I just felt the need for another silly litb post.

string str1 = "foo";

is called copy-initialization, because what the compiler does, if it doesn't elide any temporaries, is:

string str1(string("foo")); 

beside checking that the conversion constructor used is implicit. In fact, all implicit conversions are defined by the standard in terms of copy initialization. It is said that an implicit conversion from type U to type T is valid, if

T t = u; // u of type U

is valid.

In constrast,

string str1("foo");

is doing exactly what is written, and is called direct initialization. It also works with explicit constructors.

By the way, you can disable eliding of temporaries by using -fno-elide-constructors:

-fno-elide-constructors
    The C++ standard allows an implementation to omit creating a temporary which 
    is only used to initialize another object of the same type.
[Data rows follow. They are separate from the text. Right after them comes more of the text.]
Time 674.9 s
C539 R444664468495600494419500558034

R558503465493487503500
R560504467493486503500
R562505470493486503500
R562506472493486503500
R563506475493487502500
Specifying this 
    option disables that optimization, and forces G++ to call the copy constructor 
    in all cases.

The Standard says there is practically no difference between

T a = u;

and

T a(u);

if T and the type of u are primitive types. So you may use both forms. I think that it's just the style of it that makes people use the first form rather than the second.
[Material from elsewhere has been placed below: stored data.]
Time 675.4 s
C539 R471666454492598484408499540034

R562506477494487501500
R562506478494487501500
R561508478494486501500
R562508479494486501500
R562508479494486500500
Some people may use the first in some situation, because they want to disambiguate the declaration:

T u(v(a));

migh look to someone as a definition of a variable u that is initialized using a temporary of a type v that gets a parameter for its constructor called a. But in fact, what the compiler does with that is this:

T u(v a);

It creates a function declaration that takes a argument of type v, and with a parameter called a. So people do

T u = v(a);

to disambiguate that, even though they could have done

T u((v(a)));

too, because there are never parentheses around function parameters, the compiler would read it as a variable definition instead of a function declaration too :)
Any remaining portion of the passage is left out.